Spróbuje z tym przekaźnikiem od pompy paliwa.
Wiem wiem, nie bedę obciążać tego przekaźnika od pompy, chce tylko wysterować nim przekaźnik tego podgrzewacza. Sam przekaźnik nie pobiera chyba za dużo prądu więc chyba nic nie powinno się pompie stać....mam nadzieje![]()
Tu nie chodzi o sam amperaż, ale o izolowanie dodatkowych urządzeń.
Co za problem podciągnąć drugi przekaźnik i załączać go napięciem dostarczanym do pompy?(podłączyć równolegle z pompą)
1 - nie obciążasz przekaźnika pompy.
2 - masz odizolowany od pompy dodatkowe źródło zasilania.
Przekaźnik taki pobiera góra kilkadziesiąt mA, jest to można przyjąć zerowe obciążenie jeśli styki przekaźnika pompy wytrzymają min. 2A.
Jak coś się uszkodzi po stronie listwy LPG to wiesz, że przekaźnik pompy nie oberwie i pompa będzie działać. Dodasz jeden bezpiecznik w szereg z dodatkowym przekaźnikiem, amperaż mniejszy niż wytrzymałość styków dodatkowego przekaźnika i jazda.
No i podłączyłem podgrzewacz pod przekaźnik pompy paliwa i.....działa elegancko.

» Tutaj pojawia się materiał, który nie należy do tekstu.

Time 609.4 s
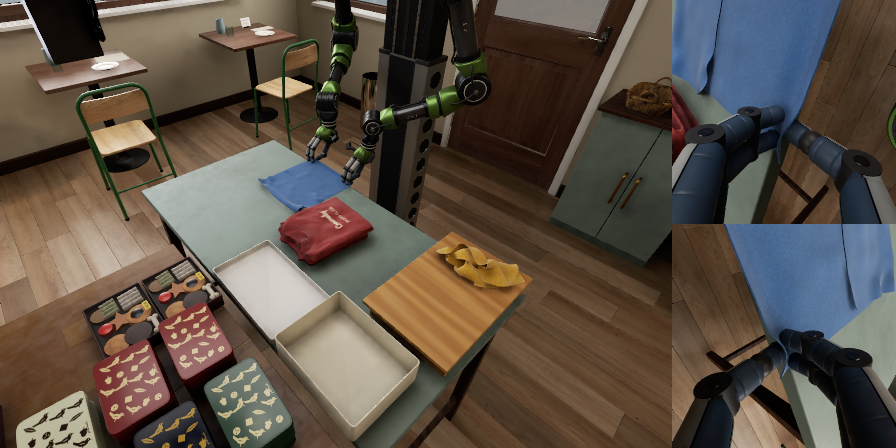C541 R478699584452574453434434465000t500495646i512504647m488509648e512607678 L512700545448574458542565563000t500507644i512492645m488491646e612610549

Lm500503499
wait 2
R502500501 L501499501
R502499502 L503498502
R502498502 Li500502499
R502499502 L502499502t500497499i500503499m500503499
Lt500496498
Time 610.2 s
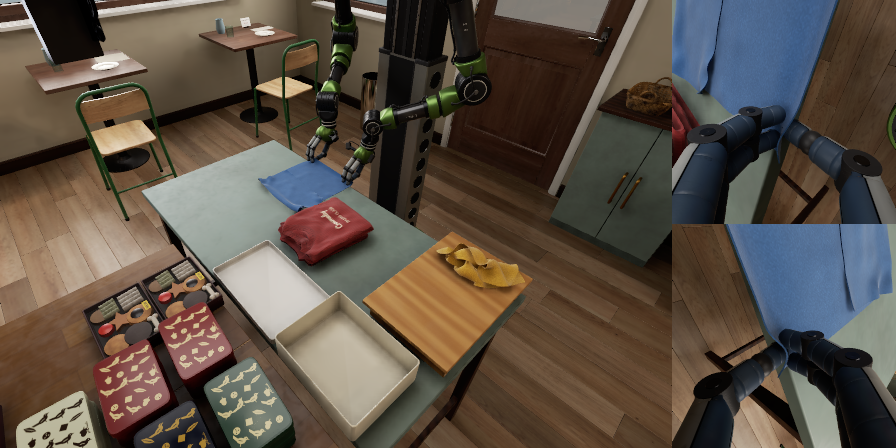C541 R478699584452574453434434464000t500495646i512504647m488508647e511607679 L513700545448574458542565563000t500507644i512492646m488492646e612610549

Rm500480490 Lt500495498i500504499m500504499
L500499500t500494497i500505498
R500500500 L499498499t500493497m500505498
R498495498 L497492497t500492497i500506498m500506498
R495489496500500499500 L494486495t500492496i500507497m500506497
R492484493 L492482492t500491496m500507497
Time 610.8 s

Miałem problem bo nie miałem pomocy i nie wiedziałem który to przekaźnik więc zacząłem wyciągać je po kolei i po przekręceniu zapłonu słuchałem czy pompa chodzi, okazało się że jest to przekaźnik zamontowany na czerwonej podstawie. Oczywiście ta metoda wymagała laptopa którym później wykasowałem błędy które powstały w czasie prób
Dorzuciłem do tego bezpiecznik i wszystko działa jak natura chciała.
Dzięki za pomoc.
Pozdrawiam.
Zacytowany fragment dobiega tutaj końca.